For computing engines on Web, there is a better choice: esProc SPL.
esProc SPL, as an JVM-based open-source programming language, offers built-in specialized hierarchical data objects and convenient Web parsing/generating functions that can simplify complex hierarchical data calculation, and it is easy to integrate SPL into Java applications.
SPL offers table sequence – the built-in specialized hierarchical data object, which is suitable for carrying Web data formats and good at expressing complex hierarchical relationships.
For example, perform conditional query on a Json string, and return the result in the form of Json string:
A | B | |
---|---|---|
1 | =json(p_JsonStr) | Parse Jason string as SPL table sequence |
2 | =A1.conj(Orders) | Merge lower-level records |
3 | =A2.select(Amount>1000 && Amount<=2000) | Conditional query |
4 | =json(A3) | Convert result to Json string |
A1: the external parameter p_JsonStr is a Json string, and the function json converts it to a table sequence (SPL’s structured data object). In SPL’s IDE, click cell A1, we can see a hierarchical table sequence structure, where the fields like Eid and State store the data of simple types, and Orders field stores the set of records (two-dimensional table). Click a row under Orders, we can expand the value to view details:
A2, A3: calculate the table sequence, and the calculation result is also a table sequence. A4: the function json is capable of either converting a Json string to table sequences or vice-versa.

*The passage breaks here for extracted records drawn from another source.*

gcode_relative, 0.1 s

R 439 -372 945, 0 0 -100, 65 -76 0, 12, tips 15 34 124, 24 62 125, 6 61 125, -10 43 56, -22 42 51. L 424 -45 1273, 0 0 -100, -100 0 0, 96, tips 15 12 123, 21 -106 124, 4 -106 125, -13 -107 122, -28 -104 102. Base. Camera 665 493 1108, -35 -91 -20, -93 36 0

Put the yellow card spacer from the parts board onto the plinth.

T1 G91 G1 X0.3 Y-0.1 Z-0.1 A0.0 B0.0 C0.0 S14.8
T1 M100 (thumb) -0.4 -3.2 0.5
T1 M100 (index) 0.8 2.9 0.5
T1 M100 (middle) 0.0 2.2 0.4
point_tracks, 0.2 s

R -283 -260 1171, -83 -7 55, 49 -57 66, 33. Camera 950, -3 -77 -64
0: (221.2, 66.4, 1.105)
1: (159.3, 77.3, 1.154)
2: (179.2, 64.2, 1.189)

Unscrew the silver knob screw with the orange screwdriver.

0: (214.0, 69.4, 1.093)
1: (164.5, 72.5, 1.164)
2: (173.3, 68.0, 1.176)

SPL provides convenient hierarchical data access methods, allowing us to locate the data on different level through dot, and the data at different position through index.

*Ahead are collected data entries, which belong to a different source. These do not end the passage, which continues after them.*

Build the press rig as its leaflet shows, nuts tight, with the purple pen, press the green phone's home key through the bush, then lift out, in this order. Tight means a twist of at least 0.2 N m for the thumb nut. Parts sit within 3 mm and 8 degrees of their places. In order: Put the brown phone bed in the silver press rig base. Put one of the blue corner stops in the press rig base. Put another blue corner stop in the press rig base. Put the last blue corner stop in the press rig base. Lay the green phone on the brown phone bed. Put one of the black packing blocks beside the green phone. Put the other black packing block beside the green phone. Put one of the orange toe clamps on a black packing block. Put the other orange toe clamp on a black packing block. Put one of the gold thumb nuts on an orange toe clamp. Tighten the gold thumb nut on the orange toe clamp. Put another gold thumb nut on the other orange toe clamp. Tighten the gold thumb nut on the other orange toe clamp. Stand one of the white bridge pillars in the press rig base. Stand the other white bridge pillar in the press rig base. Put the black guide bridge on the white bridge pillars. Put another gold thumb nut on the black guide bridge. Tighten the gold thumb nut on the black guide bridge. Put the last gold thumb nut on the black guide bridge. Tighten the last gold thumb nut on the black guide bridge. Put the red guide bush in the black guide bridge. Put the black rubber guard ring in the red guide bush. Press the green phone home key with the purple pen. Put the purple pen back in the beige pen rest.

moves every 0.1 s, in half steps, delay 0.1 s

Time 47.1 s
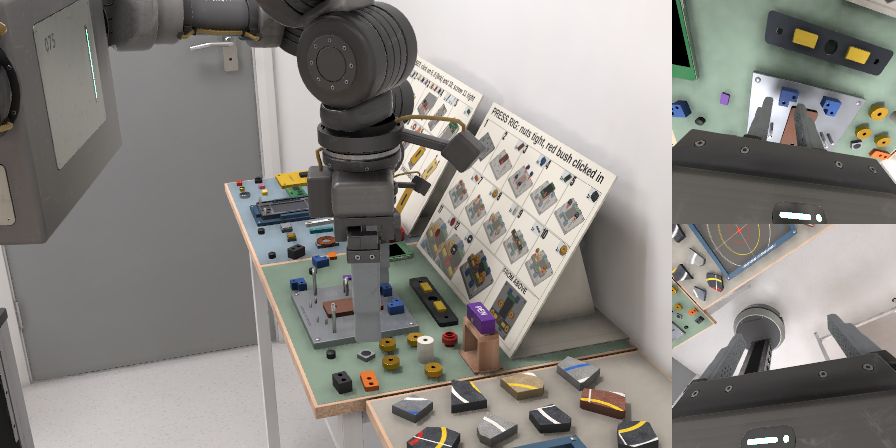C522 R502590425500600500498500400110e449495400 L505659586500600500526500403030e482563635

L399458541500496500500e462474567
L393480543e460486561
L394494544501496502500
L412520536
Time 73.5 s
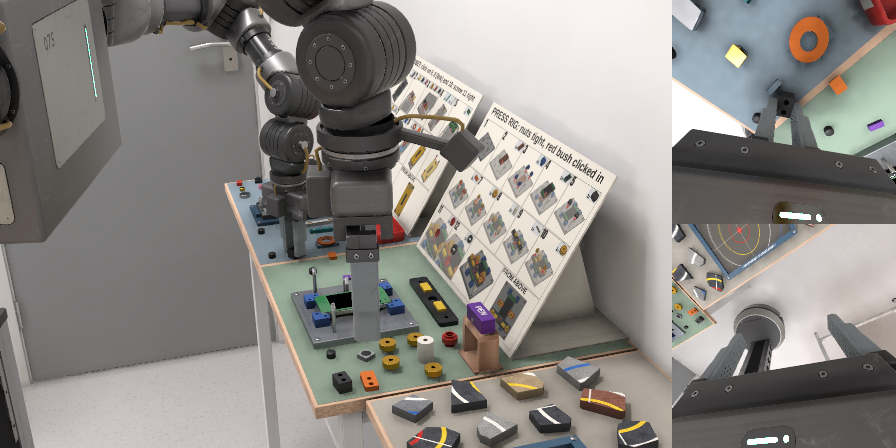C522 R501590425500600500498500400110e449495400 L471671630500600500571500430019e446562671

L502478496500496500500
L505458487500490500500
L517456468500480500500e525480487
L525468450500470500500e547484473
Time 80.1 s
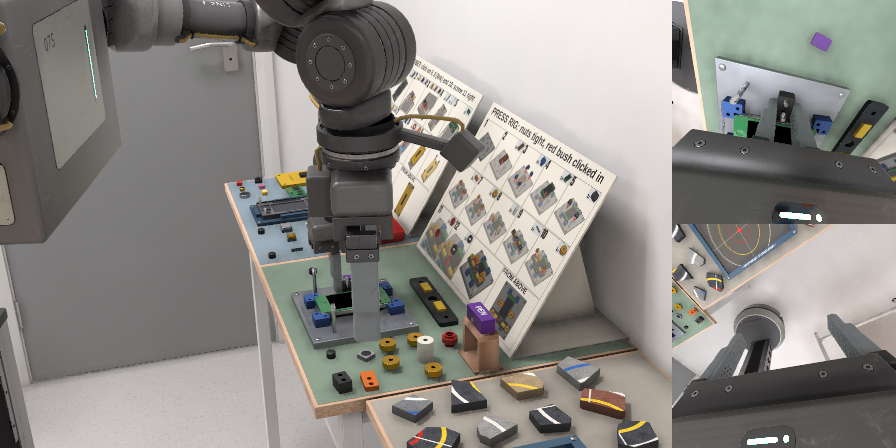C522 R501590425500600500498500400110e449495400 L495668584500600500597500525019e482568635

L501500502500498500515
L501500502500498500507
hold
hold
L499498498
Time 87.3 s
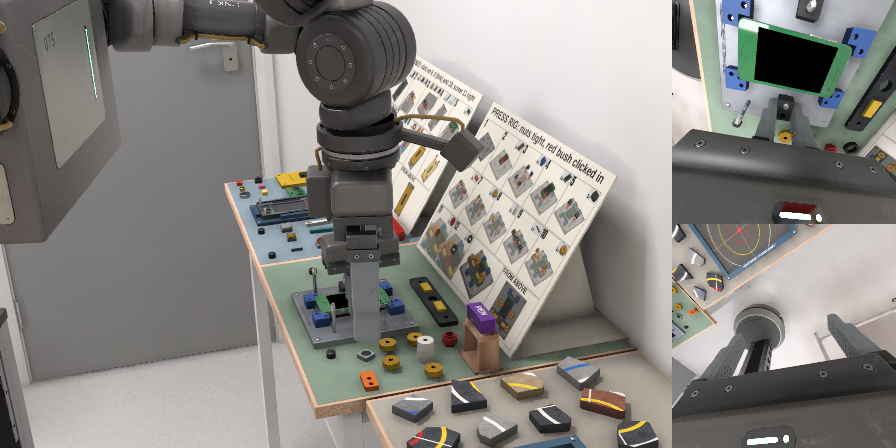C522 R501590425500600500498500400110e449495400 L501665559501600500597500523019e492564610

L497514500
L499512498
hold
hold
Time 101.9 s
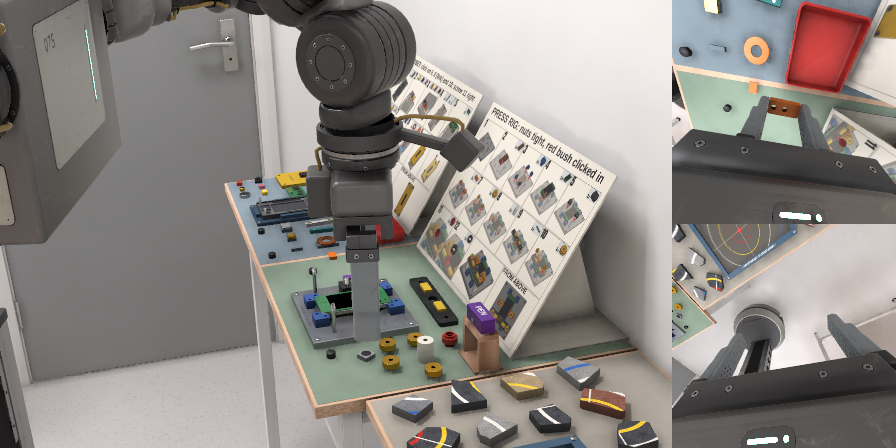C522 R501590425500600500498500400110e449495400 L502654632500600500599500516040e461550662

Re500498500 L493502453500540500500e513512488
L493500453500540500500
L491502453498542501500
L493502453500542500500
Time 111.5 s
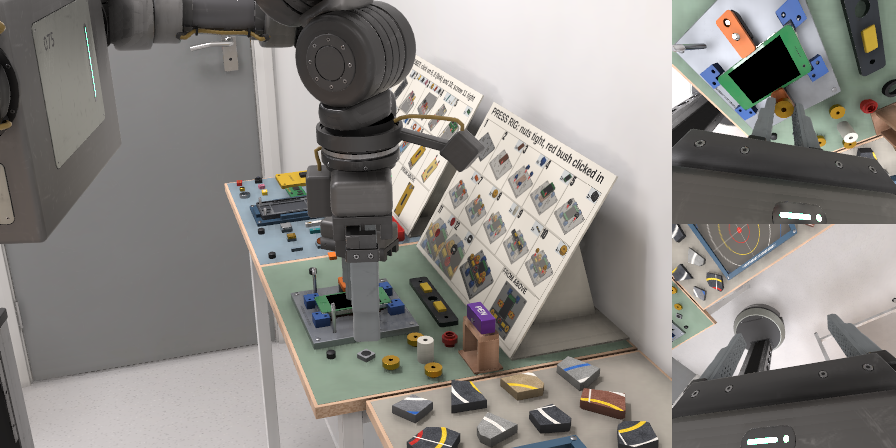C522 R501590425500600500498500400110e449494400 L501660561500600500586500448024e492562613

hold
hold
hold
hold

Get a set of values of a single field on level 1: A1.(Client)
Get a set of values of multiple fields on level 1: A1.(\[Client,Name\])

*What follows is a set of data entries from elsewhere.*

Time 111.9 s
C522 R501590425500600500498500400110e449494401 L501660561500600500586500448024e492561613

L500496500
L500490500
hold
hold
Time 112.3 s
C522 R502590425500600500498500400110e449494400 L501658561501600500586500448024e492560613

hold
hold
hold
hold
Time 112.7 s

Get the 10th record on level 1: A1(10)
Get Orders field of the 10th record on level 1 (all lower-level records): A1(10).Orders
Get a set of values of a single field under Orders field of the 10th record on level 1: (A1(10).Orders).(Amount)
Get the 5th record of Orders field of the 10th record on level 1: (A1(10).Orders)(5)
Get 10th to 20th records on level 1: A1(to(10,20))
Get the last three records on level 1: A1.m(\[-1,-2,-3\])
As a high-level data object independent of string format, the table sequence can parse both Json and XML strings, and the calculation code is universal. For example, p_XMLStr is a hierarchical XML string (having same structure as the previous Json), when we perform the same conditional query on it, we only need to modify A1 to: =xml(p_XMLStr,"xml/row")
.
Similar to function json, function xml also supports bi-directional conversion.
SPL provides various Web data interfaces, allowing us to access restful or WebService conveniently, and parse them as uniform table sequence. For example, when we want to access restful interface, we only need to modify A1 in the previous example to:
A | |
---|---|
1 | =httpfile("http://127.0.0.1:6868/restful/emp_orders").read()) |
2 | =json(A1) |
The function httpfile is used to access URL address. With this function, we can specify the port, Header, character set, IPV4/V6, Post/Get. In addition, it supports authentication methods using cookies or tokens.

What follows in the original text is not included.